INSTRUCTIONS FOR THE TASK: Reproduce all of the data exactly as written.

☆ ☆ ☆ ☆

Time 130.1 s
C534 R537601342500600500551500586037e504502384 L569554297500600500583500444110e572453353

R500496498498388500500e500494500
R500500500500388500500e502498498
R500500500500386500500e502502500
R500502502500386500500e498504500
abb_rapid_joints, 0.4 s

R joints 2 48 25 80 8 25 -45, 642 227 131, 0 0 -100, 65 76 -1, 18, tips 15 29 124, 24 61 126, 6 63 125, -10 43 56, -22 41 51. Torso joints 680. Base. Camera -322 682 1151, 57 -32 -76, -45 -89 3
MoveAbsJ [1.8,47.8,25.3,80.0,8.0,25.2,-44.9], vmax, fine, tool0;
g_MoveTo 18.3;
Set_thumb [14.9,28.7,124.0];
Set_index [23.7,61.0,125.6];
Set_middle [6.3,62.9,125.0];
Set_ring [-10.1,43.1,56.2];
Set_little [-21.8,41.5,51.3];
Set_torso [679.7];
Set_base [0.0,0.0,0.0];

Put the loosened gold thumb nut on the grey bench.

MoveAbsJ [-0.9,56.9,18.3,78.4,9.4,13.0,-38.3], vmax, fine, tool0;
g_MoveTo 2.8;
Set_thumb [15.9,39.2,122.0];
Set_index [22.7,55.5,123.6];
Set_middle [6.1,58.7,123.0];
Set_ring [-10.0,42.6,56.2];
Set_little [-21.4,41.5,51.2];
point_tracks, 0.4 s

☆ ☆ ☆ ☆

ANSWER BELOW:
Time 130.1 s
C534 R537601342500600500551500586037e504502384 L569554297500600500583500444110e572453353

R500496498498388500500e500494500
R500500500500388500500e502498498
R500500500500386500500e502502500
R500502502500386500500e498504500
abb_rapid_joints, 0.4 s

R joints 2 48 25 80 8 25 -45, 642 227 131, 0 0 -100, 65 76 -1, 18, tips 15 29 124, 24 61 126, 6 63 125, -10 43 56, -22 41 51. Torso joints 680. Base. Camera -322 682 1151, 57 -32 -76, -45 -89 3
MoveAbsJ [1.8,47.8,25.3,80.0,8.0,25.2,-44.9], vmax, fine, tool0;
g_MoveTo 18.3;
Set_thumb [14.9,28.7,124.0];
Set_index [23.7,61.0,125.6];
Set_middle [6.3,62.9,125.0];
Set_ring [-10.1,43.1,56.2];
Set_little [-21.8,41.5,51.3];
Set_torso [679.7];
Set_base [0.0,0.0,0.0];

Put the loosened gold thumb nut on the grey bench.

MoveAbsJ [-0.9,56.9,18.3,78.4,9.4,13.0,-38.3], vmax, fine, tool0;
g_MoveTo 2.8;
Set_thumb [15.9,39.2,122.0];
Set_index [22.7,55.5,123.6];
Set_middle [6.1,58.7,123.0];
Set_ring [-10.0,42.6,56.2];
Set_little [-21.4,41.5,51.2];
point_tracks, 0.4 s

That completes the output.